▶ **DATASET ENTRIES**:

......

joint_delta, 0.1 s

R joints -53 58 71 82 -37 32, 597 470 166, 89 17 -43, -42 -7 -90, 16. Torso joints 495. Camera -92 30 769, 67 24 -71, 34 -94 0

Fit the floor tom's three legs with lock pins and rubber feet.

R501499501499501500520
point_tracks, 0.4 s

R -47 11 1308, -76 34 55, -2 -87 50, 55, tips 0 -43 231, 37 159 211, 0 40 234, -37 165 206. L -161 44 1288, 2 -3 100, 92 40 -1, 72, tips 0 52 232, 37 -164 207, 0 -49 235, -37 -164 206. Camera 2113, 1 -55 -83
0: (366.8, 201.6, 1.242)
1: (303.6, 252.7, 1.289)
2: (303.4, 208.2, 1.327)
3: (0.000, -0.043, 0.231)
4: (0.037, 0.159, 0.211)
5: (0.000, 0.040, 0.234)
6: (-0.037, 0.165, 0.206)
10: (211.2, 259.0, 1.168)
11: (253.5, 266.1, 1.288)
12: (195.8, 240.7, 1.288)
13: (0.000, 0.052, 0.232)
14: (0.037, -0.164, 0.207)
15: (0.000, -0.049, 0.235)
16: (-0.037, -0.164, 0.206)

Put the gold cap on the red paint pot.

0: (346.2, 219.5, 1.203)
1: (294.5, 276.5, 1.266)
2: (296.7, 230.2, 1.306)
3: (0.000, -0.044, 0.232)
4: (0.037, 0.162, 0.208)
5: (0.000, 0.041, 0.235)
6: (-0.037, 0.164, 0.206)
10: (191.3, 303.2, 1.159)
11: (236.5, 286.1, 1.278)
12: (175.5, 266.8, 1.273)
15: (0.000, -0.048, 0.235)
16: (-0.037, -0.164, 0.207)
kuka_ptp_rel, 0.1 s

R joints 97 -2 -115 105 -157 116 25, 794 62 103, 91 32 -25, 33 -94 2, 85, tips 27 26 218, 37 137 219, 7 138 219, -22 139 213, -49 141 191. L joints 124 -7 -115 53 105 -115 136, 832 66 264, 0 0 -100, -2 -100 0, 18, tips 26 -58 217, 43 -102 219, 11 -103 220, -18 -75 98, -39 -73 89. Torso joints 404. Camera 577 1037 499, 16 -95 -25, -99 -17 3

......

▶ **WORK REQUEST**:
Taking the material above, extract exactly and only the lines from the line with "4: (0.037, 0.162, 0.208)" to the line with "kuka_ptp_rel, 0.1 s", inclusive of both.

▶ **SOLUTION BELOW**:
4: (0.037, 0.162, 0.208)
5: (0.000, 0.041, 0.235)
6: (-0.037, 0.164, 0.206)
10: (191.3, 303.2, 1.159)
11: (236.5, 286.1, 1.278)
12: (175.5, 266.8, 1.273)
15: (0.000, -0.048, 0.235)
16: (-0.037, -0.164, 0.207)
kuka_ptp_rel, 0.1 s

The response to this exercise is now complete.